There is a lot of information that can be obtained through this approach. Ankle arthroscopy is a powerful diagnostic tool which extends beyond the human eye to determine what may be causing your ankle malady.
It is useful in identifying inflammation within the joint and joint capsule, and assessing the quality of cartilage and bone within the joint. Soft spots in the cartilage and bone from chronic instability (known as osteochondral lesions- OCL) can be properly attended to and addressed from within. Patients with poor wound healing characteristics may still be able to undergo arthrodesis procedures with minimal concern.
Goals of ankle arthroscopy include reduction of ankle pain and improvement in overall function. Surgeries performed with the use of arthroscopy have been shown to result in faster operating times, quicker rehabilitation, and better cosmetic results versus the traditional open surgical approaches.
The thought of having ankle surgery can be daunting. Anxiety over a potential procedure may prevent patients from attaining the care that they both need and deserve. With the advanced techniques afforded by today’s technology, we are able to gain maximal results from a minimal approach.

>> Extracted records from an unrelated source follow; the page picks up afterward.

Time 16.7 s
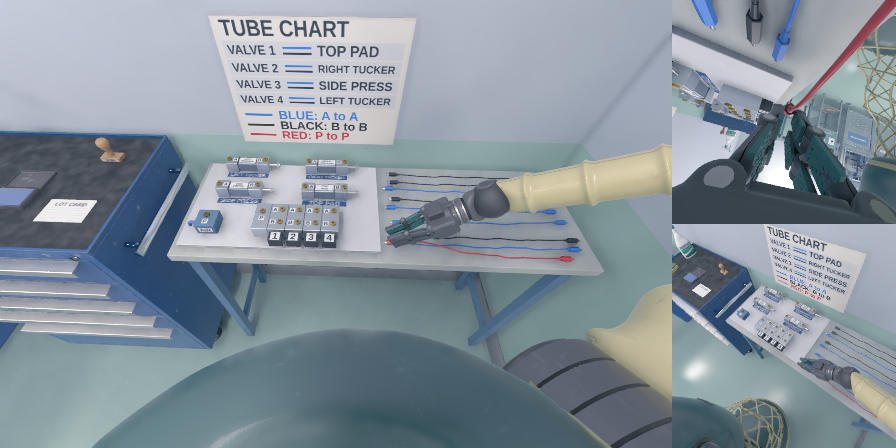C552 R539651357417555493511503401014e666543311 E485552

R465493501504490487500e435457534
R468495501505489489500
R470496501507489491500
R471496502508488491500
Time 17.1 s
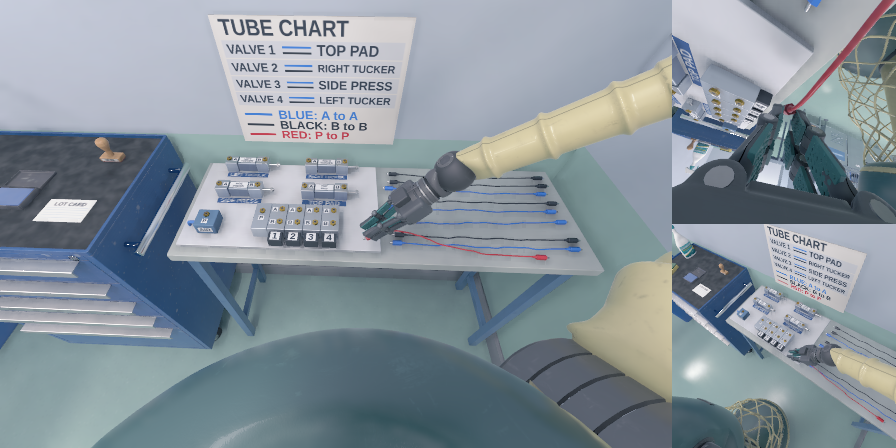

Is the arthritis in your ankle preventing you from participating in the activities that you love to do? Have you wanted to seek a medical opinion, but feel nervous about the potential results? Have you tried braces and tall boots, and are either not seeing any improvement or are just fed up with donning them every time you leave the house?
You might be a candidate for an ankle replacement.

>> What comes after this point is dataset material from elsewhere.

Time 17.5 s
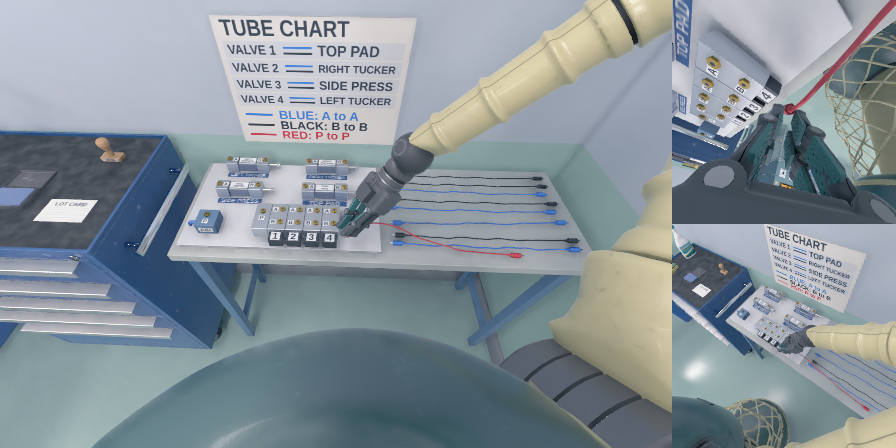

“An ankle replacement? That sounds new and experimental.”
It was new and experimental… when it was developed in the 70s. The devices of today have been refined and tested to withstand many of life’s demands.
Ankle replacement surgery—called total ankle replacement (TAR) or total ankle arthroplasty (TAA)— is not a new concept, just a newly IMPROVED concept. It involves removing a small portion of bone from both the tibia and the talus, and inserting a prosthetic device meant to mimic the function of a normal ankle joint.

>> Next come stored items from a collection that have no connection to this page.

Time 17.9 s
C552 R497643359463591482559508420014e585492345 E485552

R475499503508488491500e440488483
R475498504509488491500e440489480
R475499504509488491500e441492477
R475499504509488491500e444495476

There are a handful of devices available today for implant. Some of the more common implants are pictured in the accompanying graphic for this section. (Clockwise from upper left: Styker STAR, Wright In-Bone, Integra Salto-Talaris, and DePuy Agility.)
This surgery is a great alternative to ankle arthrodesis in patients with end-stage arthritis, who want to remain active and not worry about ambulating on a fused ankle joint. While the primary benefit of this procedure is pain relief, ankle replacement surgery does re-establish a component of motion to a motion-starved joint. Motion at the ankle joint relieves stress from the neighboring joints, which have been compensating to assume ankle joint range of motion duties ever since the ankle became arthritic. Post-operatively, this procedure allows for earlier range-of-motion exercises, earlier weight-bearing, and less-demanding gait training versus an ankle arthrodesis.
Like any surgical procedure of the foot and ankle, complications can arise. The procedure itself is technical and requires strong knowledge of anatomy, awareness of common pitfalls, and a degree of technical skill in order to be properly performed. Complications include and are not limited to wound healing, infection, component loosening, subsidence, and fracture. A thorough discussion with your surgeon is recommended to address these potential issues prior to surgery.
At Sierra Foot and Ankle, we take pride in being on the forefront of design and innovation. We will take every step necessary to ensure a road to successful outcome.